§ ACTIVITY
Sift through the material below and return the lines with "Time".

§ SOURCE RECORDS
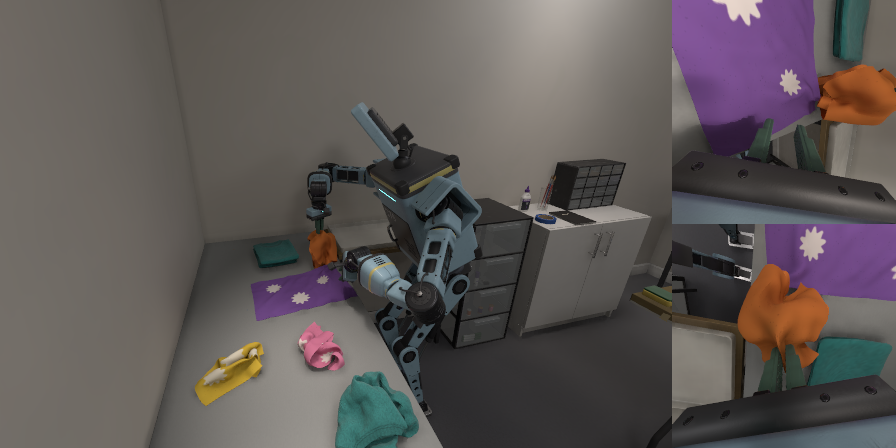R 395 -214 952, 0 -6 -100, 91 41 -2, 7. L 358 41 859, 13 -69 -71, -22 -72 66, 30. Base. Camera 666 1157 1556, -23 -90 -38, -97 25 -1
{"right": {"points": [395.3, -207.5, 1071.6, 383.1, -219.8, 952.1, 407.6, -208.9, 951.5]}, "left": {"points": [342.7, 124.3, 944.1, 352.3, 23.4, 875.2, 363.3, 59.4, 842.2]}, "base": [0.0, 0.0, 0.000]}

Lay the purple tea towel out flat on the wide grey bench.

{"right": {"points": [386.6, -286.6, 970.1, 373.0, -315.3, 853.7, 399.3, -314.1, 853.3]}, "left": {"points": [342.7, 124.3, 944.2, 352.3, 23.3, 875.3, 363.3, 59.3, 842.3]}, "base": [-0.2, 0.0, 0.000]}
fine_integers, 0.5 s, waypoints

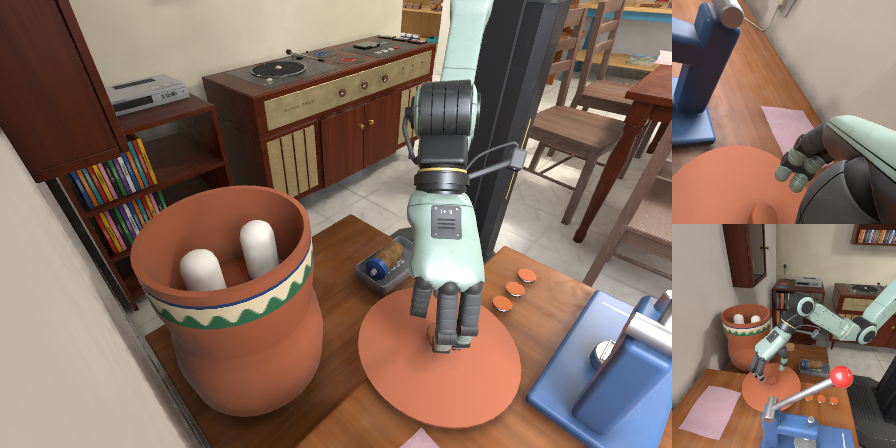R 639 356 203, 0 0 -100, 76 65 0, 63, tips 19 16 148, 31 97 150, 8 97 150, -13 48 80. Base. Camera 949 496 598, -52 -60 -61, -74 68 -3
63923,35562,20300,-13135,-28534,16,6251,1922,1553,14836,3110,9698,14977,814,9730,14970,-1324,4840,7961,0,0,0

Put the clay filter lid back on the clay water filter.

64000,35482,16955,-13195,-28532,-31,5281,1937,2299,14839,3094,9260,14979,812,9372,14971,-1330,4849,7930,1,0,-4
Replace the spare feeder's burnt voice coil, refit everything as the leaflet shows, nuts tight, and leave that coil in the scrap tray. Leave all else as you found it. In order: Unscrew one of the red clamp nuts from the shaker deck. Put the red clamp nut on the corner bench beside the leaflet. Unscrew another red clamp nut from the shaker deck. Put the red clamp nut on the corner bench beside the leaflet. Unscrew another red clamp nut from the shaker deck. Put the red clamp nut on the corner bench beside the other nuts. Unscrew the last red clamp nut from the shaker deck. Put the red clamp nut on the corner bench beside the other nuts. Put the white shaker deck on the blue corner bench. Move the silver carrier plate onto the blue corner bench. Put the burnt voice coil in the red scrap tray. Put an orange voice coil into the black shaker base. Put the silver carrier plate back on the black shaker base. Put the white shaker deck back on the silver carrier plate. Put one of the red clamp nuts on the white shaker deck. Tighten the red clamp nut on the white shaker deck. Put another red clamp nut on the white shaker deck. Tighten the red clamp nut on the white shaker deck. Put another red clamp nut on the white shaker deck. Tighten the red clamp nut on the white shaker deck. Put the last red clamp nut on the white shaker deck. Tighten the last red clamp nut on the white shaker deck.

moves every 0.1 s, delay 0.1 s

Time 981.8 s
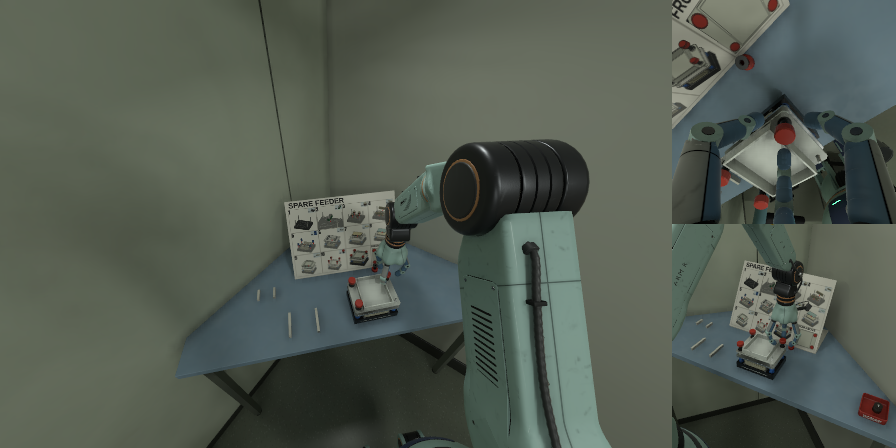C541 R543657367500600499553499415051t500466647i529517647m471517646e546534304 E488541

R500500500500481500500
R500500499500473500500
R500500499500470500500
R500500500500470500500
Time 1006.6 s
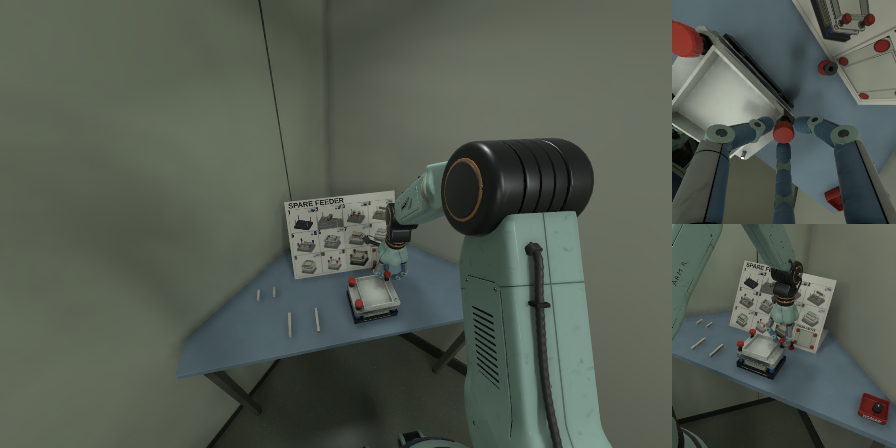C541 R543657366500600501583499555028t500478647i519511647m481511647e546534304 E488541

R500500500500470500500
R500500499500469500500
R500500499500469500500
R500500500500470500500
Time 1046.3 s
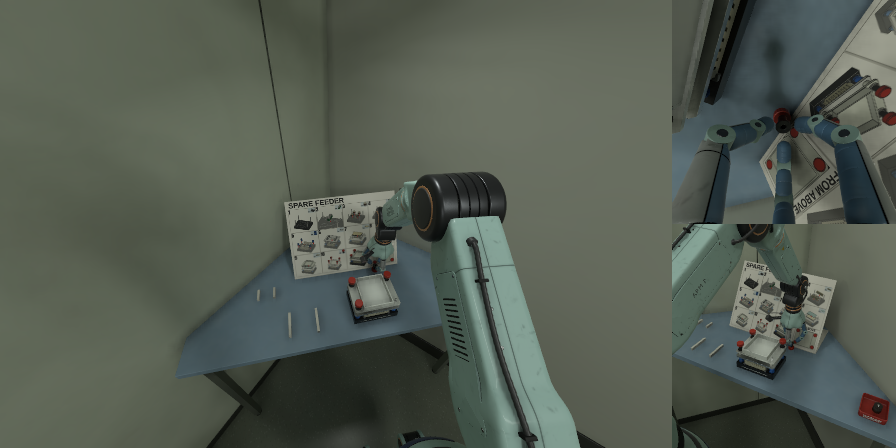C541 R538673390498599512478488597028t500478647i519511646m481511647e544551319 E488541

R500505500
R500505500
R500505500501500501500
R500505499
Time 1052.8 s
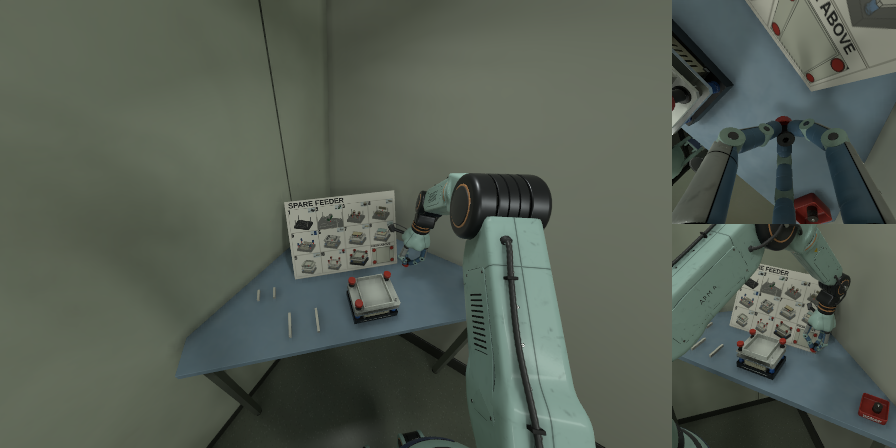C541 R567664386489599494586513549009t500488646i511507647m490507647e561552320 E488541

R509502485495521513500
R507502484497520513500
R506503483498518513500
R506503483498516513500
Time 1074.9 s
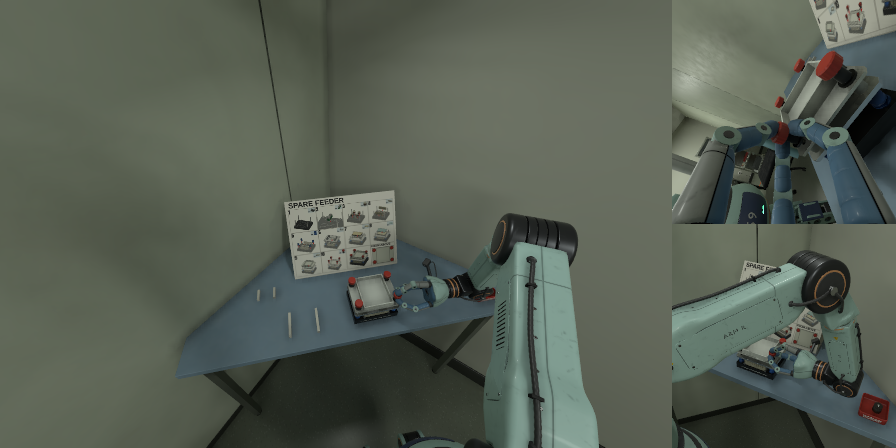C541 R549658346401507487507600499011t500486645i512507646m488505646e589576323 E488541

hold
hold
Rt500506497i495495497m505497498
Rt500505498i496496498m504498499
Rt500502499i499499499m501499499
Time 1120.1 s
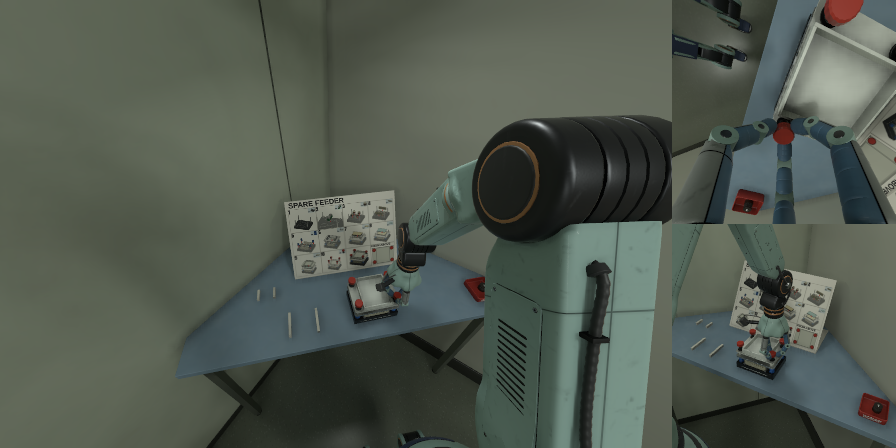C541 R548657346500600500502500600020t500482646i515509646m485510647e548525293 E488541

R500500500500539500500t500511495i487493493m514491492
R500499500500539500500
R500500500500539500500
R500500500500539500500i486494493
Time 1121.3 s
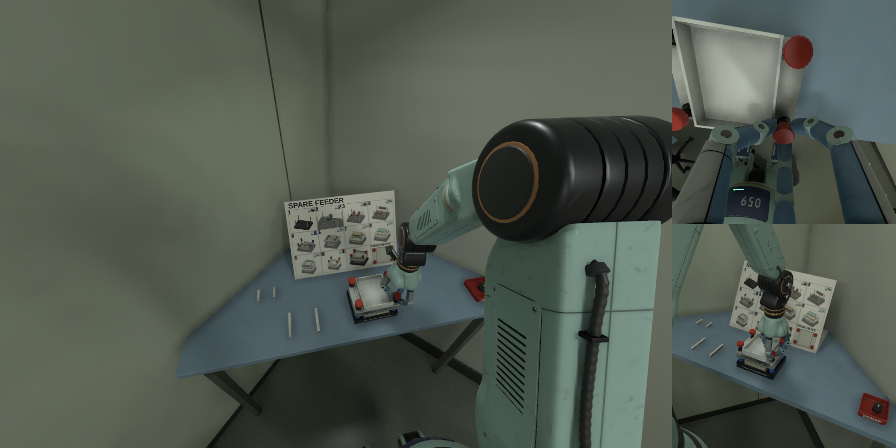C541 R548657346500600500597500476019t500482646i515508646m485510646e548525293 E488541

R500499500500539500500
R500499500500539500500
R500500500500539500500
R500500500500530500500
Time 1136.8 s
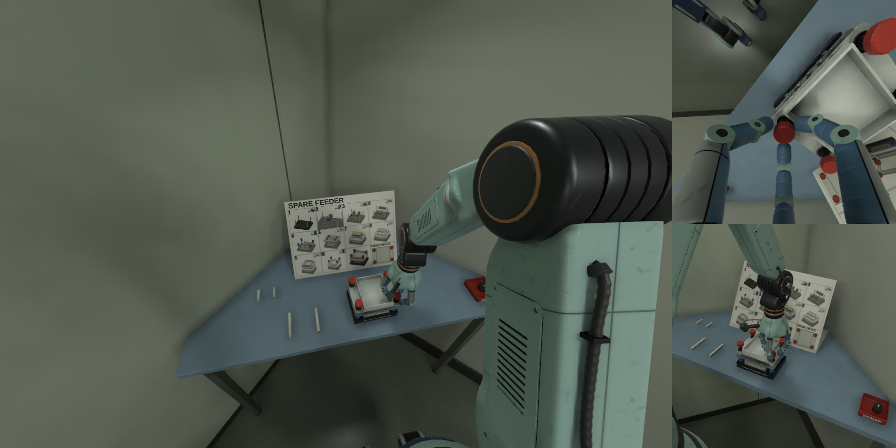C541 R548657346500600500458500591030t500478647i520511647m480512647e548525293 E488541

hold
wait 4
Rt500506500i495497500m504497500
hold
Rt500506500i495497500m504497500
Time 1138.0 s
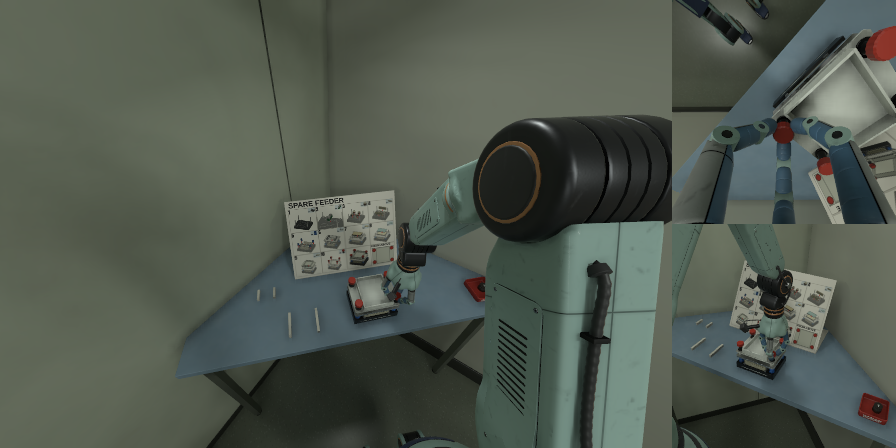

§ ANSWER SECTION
Time 981.8 s
Time 1006.6 s
Time 1046.3 s
Time 1052.8 s
Time 1074.9 s
Time 1120.1 s
Time 1121.3 s
Time 1136.8 s
Time 1138.0 s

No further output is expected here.